The agency notes that commenters on the HIII-6C and HIII-5F dummy NPRMs expressed a desire for generic probe specifications to allow users the freedom to design and build probes in a variety of ways, including constructing them from building blocks. As a result, the agency developed a generic engineering specification and inserted it in the final rules for the HIII-6C, HIII-5F, and HIII-3C dummies.

The agency believes that the resonant frequency specification is necessary for three reasons: (1) Because the intent of users is to build the probe from multiple pieces and of unspecified material, the natural resonance of the probe is the only reliable indicator to assure that the probe will be of sufficient structural rigidity and capable of repeatable response; (2) the specification will assure that a multiple piece probe will not produce separate interactions between its constituent parts; and (3) the specification will assure that the mounting structure for the accelerometer is sufficiently rigid and will not affect the accelerometer readings.

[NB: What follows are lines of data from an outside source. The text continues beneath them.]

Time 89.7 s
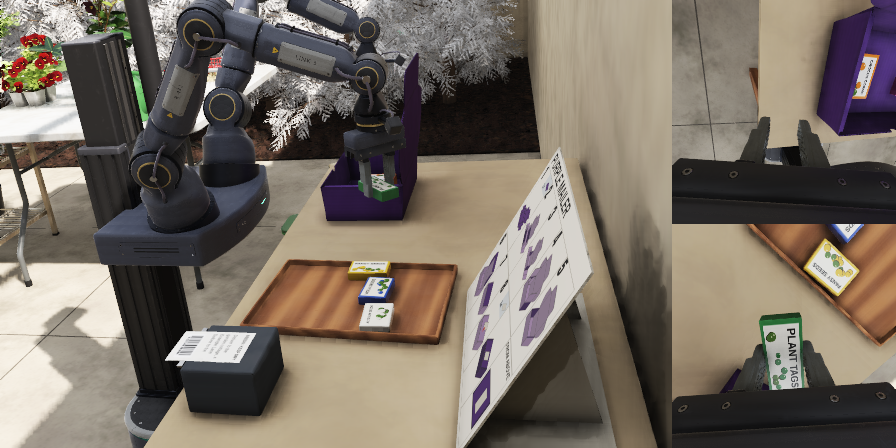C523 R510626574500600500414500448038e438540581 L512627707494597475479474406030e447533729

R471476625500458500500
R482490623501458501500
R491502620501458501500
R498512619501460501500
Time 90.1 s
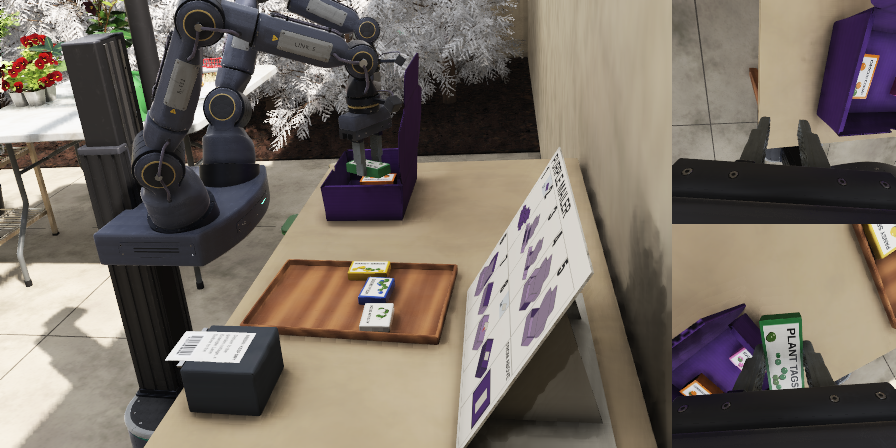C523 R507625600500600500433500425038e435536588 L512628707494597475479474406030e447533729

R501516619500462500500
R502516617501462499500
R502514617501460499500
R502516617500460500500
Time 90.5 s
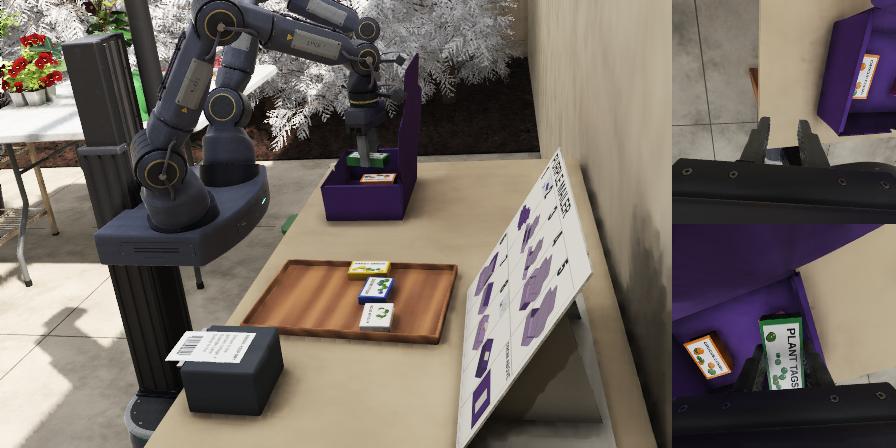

NHTSA does not agree with the Alliance comment that the resonance specification is unnecessary. A multiple piece impact probe, if improperly constructed, may contain a series of resonances along its longitudinal axis. The 1000 Hz minimum specification would preclude use of such a probe.

Moreover, in its petition, the Alliance indicated that the probe's free air resonance frequency is 662 Hz, which falls below the minimum specification of 1000 Hz. However, the agency's review of the Alliance data indicated the existence of at least two resonances: one around 800 Hz and the other around 7.5 kHz. The 800 Hz resonance is due to the first mode of beam bending around the CG of the probe. The 7.5 kHz is the second mode natural resonance of the probe along its longitudinal axis.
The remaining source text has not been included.